“Honestly, I consider myself one of the lucky ones because my flatmates are really good, everyone’s clean,” says Dublin City University student Piyush Rajendra Jain.
He pays €650 per month in rent, and his apartment, which he shares with two others in Dublin 9, including his landlord, is conveniently located for getting to work and college.
The 27-year-old, originally from Mumbai, India, notes that he can get his groceries downstairs, and there is an Indian food store nearby.
These factors, alongside the €650 rent, “outweigh” the one negative, he says.
“I’m sharing my room with one person, in the same bed, which can be a nuisance at times.
“I did not want to share my bed with someone else, but it’s in a gated community, so it gives me a sense of comfort, and it’s 20 minutes from my workplace as well.
“There are so many plus points – this negative I can handle, and I knew the person I would be moving in with because he’s one of my classmates,” he says.
Piyush Jain said that while sharing his bed can be challenging at times, he and his roommate sometimes work different hours, meaning they do not share it every night.
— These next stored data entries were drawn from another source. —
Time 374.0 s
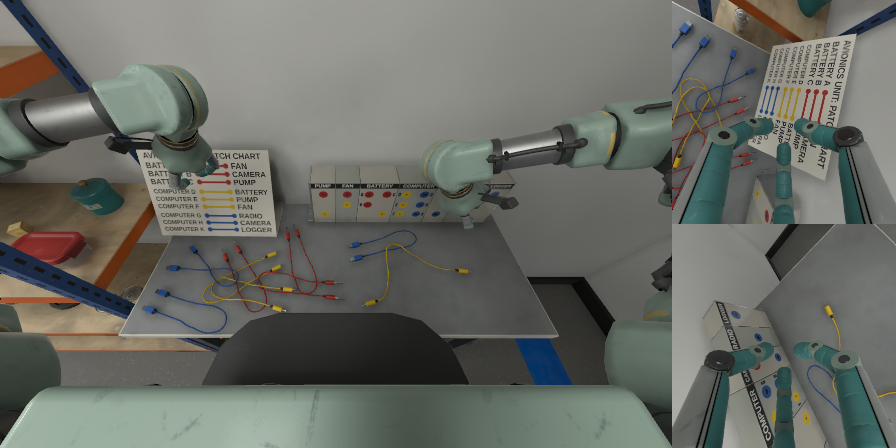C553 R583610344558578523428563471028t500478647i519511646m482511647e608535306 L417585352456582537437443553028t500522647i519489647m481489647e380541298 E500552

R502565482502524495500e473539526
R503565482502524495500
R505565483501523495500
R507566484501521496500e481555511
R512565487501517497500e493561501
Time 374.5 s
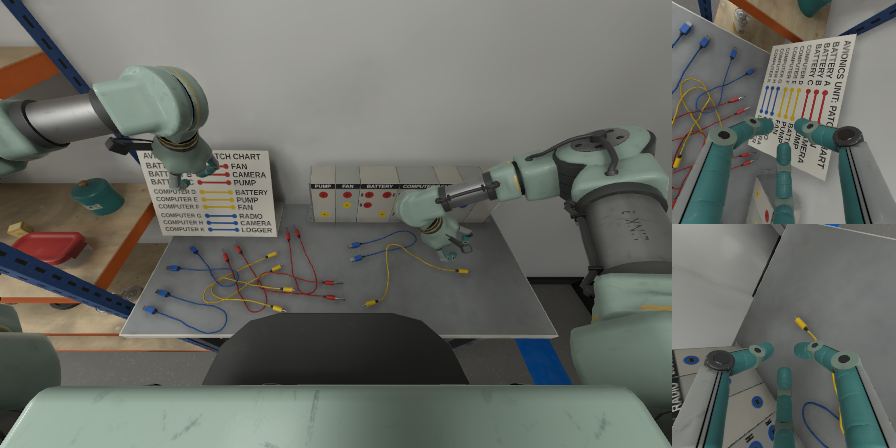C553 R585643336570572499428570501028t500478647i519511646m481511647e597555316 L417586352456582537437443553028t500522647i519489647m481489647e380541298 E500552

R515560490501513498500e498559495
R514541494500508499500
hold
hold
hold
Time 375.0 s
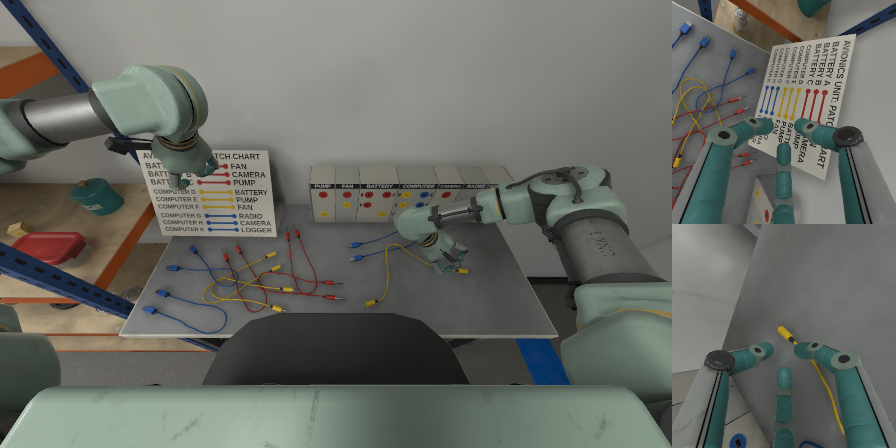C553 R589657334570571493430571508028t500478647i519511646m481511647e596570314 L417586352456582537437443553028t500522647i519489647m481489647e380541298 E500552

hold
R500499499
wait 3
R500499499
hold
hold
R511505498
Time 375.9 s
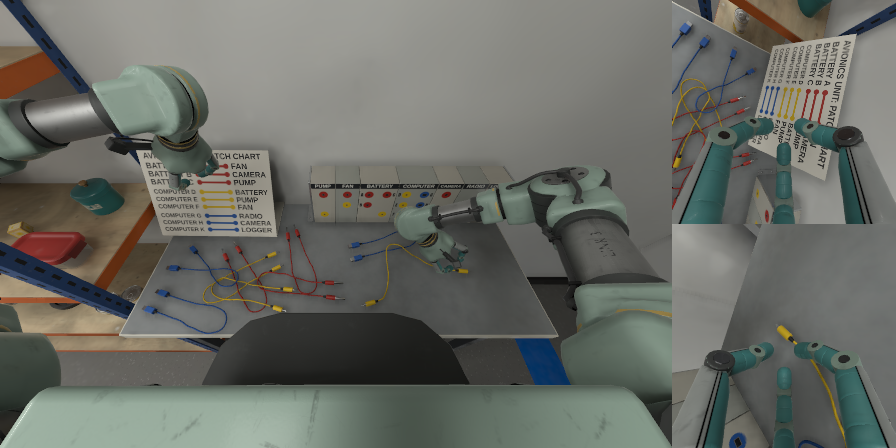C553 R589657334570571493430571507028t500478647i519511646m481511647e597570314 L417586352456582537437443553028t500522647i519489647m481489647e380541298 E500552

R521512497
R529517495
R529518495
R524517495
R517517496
Photograph: Chris Maddaloni
Having moved to Ireland in January to pursue a master’s degree in business management, he initially lived in student accommodation, having begun the search “way in advance” after hearing about the reality of the housing crisis in Ireland from those who went before him.
He lasted in that apartment until May, he says, describing it as “terrible”. Due to a low energy rating, electricity and heating costs were unmanageable and the apartment was “cramped” and “mouldy”.
Jain says he was “shocked” by the cost of rent in Ireland, describing a “drastic difference” compared with his time spent in the United States. He moved to Buffalo in New York to do a master’s in robotics in 2021, before moving to San Francisco in 2023, a city that has long suffered its own housing crisis.
Despite a severe housing shortage and infamous rents, while working at a tech company there, he says his rent was about a third of his income.
He now works 20 hours per week at Dublin Airport, the maximum allowed as an international student, and despite sharing a double bed, more than half his pay is spent on rent each month.
“I have enough money to cover my food expenses for the month, but socialising is a bit tough,” he says.
Despite sharing his room, and his bed, he describes his current apartment as a “blessing”, largely owing to the fact that his apartment is in a gated community, where he feels safe.
[ Student accommodation crisis single biggest barrier to completing educationOpens in new window ]
A sense of security was important to him after a spate of seemingly random attacks on Indian nationals this year.
Jain says he too was targeted, and recalls being “kicked” by a teenager who passed him by on an e-scooter and laughed while he was waiting for a bus to work in June.
“I was shocked. Why would you do that to another human? For a week, I was talking to my father and was thinking about going home. I didn’t feel physically safe.
“I’m still concerned, that’s why it gives me a sense of peace, where I stay. It protects me and I don’t have to worry about these attacks.”
Jain believes he is one of the “lucky ones”, saying he knows other international students in Dublin living in an apartment with nine occupants in total.
“It’s not authorised by the apartment [management] but people are doing it without their knowledge.
“I know someone who lives in a house where there’s a person staying in the storeroom, and it’s not just one, there are many who do that. They do it because they get a bed in a closet for like €300 or €400,” he says.
“I would never stay in a store room because it really messes with your mental health.”
Another group of three friends share one room meant for one person, he says, alternating who sleeps in the single bed each night, and who sleeps downstairs in the livingroom.
While sharing his bed can be challenging at times, he says he and his roommate sometimes work different hours, meaning they do not share it every night.
He sometimes works late until 2am or 3am, while his roommate might leave for work at 5am, he says, “so it’s not that much”.
“The chances of an overlap is like once every three or four days.”
Orla Lehane, executive director of the Irish Council for International Students, said the housing crisis is having a “severe impact” on international students in Ireland, such as Jain.
“Many are facing overcrowded and poor-quality accommodation, paying unaffordable rents or being pushed into informal subletting arrangements where they have little or no legal protection. We also see international students disproportionately targeted by accommodation scams.”
Lehane said the conditions faced by these students affect not only their wellbeing, but “risk damaging Ireland’s reputation”, saying “urgent action” is needed to increase affordable student accommodation and protect students from exploitation.
Jain says he was made aware of the living arrangement by his live-in landlord before he moved in, and despite this, he said it was a “clear choice” after his first apartment.
“Sometimes I do want to spend some time alone but I can’t now in my room, so I rely on the living area or the lounge area in the building. This is what I consider my space now, which is not exactly healthy, but it’s the best I have.”